Alzheimer's diagnoses also appear to be more common in patients in their 60s and 70s who have had severe COVID-19, says Dr. Gabriel de Erausquin, a professor of neurology at UT Health San Antonio. "It's downright scary," he says.
A loss of smell can signal trouble
And de Erausquin and his colleagues have noticed that mental problems seem to be more common in COVID-19 patients who lose their sense of smell, perhaps because the disease has affected a brain area called the olfactory bulb.
"Persistent lack of smell, it's associated with brain changes not just in the olfactory bulb but those places that are connected one way or another to the smell sense," he says.
Those places include areas involved in memory, thinking, planning and mood.
COVID-19's effects on the brain also seem to vary with age, de Erausquin says. People in their 30s seem more likely to develop anxiety and depression.
"In older people, people over 60, the foremost manifestation is forgetfulness," he says. "These folks tend to forget where they placed things, they tend to forget names, they tend to forget phone numbers. They also have trouble with language; they begin forgetting words."
The symptoms are similar to those of early Alzheimer's, and doctors sometimes describe these patients as having an Alzheimer's-like syndrome that can persist for many months.
"Those people look really bad right now," de Erausquin says. "And the expectation is that it may behave as Alzheimer's behaves, in a progressive fashion. But the true answer is we don't know."

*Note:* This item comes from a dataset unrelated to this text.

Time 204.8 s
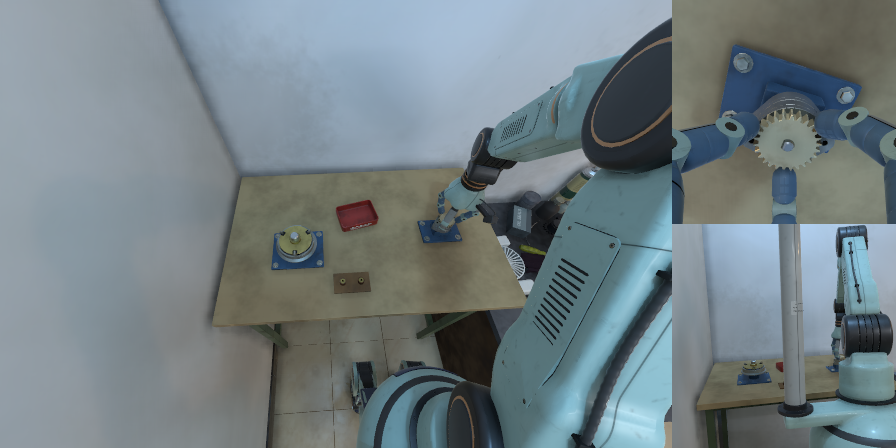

Another scientist who will present research at the Alzheimer's conference is Dr. Sudha Seshadri, founding director of the Glenn Biggs Institute for Alzheimer's and Neurodegenerative Diseases at UT Health San Antonio.
The possibility that COVID-19 might increase the risk of Alzheimer's is alarming, Seshadri says. "Even if the effect is small, it's something we're going to have to factor in because the population is quite large," she says.
In the U.S. alone, millions of people have developed persistent cognitive or mood problems after getting COVID-19. It may take a decade to know whether these people are more likely than uninfected people to develop Alzheimer's in their 60s and 70s, Seshadri says.
Studies of people who have had COVID-19 may help scientists understand the role infections play in Alzheimer's and other brain diseases. Previous research has suggested that exposure to certain viruses, including herpes, can trigger an immune response in the brain that may set the stage for Alzheimer's.
"If one understands how the immune response to this virus is accelerating [Alzheimer's] disease, we may learn about the impact of other viruses," Seshadri says.
A long road back from COVID-19
Meanwhile, people like Cassandra Hernandez, the nurse, are simply trying to get better. More than a year after getting sick, she says, her brain is still foggy.
"We were at dinner and I forgot how to use a fork," she says. "It was embarrassing."
Even so, Hernandez says she's improving — slowly.
"Before this I was working on my master's," she says. "Now I can do basic math, addition and subtraction, I can read at a fifth-grade level. I'm still working hard every day."
Hernandez has been working with Dr. Monica Verduzco-Gutierrez, chair of the department of physical medicine and rehabilitation at UT Health and director of the COVID-19 recovery clinic.
Verduzco-Gutierrez says her practice used to revolve around people recovering from strokes and traumatic brain injuries. Now she spends some days seeing only patients recovering from COVID-19.
The most common complaint is fatigue, Verduzco-Gutierrez says. But these patients also frequently experience migraine headaches, forgetfulness, dizziness and balance issues, she says.
Some of these patients may never recover fully, Verduzco-Gutierrez says. But she's hopeful for Hernandez.
"She's made so much improvement and I would love for her to go back to nursing," Verduzco-Gutierrez says. "But again, we don't know what happens with this disease."